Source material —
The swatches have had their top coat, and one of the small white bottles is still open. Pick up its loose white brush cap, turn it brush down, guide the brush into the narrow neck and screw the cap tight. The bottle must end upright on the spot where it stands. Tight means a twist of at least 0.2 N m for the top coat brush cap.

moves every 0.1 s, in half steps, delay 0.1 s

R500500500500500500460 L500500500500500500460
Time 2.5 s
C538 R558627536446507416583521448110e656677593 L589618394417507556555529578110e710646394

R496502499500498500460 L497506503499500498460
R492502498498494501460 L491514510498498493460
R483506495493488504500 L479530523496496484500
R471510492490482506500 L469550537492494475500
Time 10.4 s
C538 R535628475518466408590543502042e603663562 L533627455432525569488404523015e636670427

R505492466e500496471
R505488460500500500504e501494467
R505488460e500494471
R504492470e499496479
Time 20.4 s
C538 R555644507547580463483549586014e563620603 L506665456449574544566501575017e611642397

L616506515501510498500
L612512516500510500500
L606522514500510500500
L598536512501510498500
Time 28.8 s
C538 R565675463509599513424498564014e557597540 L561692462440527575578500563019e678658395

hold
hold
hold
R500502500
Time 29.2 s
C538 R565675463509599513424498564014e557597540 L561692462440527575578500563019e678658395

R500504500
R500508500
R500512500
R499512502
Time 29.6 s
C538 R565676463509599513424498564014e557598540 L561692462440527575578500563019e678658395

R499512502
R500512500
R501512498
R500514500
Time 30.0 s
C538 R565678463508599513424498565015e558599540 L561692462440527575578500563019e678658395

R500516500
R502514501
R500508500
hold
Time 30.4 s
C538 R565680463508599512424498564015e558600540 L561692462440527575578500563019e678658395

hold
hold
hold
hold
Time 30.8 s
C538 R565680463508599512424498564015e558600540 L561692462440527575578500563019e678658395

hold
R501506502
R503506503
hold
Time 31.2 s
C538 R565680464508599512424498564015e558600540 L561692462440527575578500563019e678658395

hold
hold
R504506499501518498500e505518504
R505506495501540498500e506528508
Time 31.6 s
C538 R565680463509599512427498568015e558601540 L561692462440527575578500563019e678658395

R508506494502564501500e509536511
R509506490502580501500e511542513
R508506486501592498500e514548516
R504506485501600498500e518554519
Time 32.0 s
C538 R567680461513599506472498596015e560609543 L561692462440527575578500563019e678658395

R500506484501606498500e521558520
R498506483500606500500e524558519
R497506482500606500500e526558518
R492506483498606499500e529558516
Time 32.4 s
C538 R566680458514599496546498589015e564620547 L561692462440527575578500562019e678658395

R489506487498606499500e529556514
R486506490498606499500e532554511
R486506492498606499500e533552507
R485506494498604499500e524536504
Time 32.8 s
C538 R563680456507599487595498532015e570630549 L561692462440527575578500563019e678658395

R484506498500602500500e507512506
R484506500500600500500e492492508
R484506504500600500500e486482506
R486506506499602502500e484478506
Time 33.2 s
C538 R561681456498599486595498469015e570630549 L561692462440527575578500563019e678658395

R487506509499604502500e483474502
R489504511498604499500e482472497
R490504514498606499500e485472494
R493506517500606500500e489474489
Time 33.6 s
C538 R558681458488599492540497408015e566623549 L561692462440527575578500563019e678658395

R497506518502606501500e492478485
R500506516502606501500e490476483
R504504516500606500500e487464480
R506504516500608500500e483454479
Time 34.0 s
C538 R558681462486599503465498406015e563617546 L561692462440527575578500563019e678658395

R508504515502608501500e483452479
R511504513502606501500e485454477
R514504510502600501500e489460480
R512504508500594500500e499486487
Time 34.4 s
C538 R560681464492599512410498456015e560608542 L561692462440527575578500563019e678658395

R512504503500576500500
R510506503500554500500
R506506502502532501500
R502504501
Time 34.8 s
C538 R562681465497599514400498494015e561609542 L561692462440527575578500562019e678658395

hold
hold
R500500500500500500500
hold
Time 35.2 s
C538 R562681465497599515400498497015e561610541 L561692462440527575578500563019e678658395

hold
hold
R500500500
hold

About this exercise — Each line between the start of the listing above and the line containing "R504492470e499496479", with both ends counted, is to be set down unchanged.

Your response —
The swatches have had their top coat, and one of the small white bottles is still open. Pick up its loose white brush cap, turn it brush down, guide the brush into the narrow neck and screw the cap tight. The bottle must end upright on the spot where it stands. Tight means a twist of at least 0.2 N m for the top coat brush cap.

moves every 0.1 s, in half steps, delay 0.1 s

R500500500500500500460 L500500500500500500460
Time 2.5 s
C538 R558627536446507416583521448110e656677593 L589618394417507556555529578110e710646394

R496502499500498500460 L497506503499500498460
R492502498498494501460 L491514510498498493460
R483506495493488504500 L479530523496496484500
R471510492490482506500 L469550537492494475500
Time 10.4 s
C538 R535628475518466408590543502042e603663562 L533627455432525569488404523015e636670427

R505492466e500496471
R505488460500500500504e501494467
R505488460e500494471
R504492470e499496479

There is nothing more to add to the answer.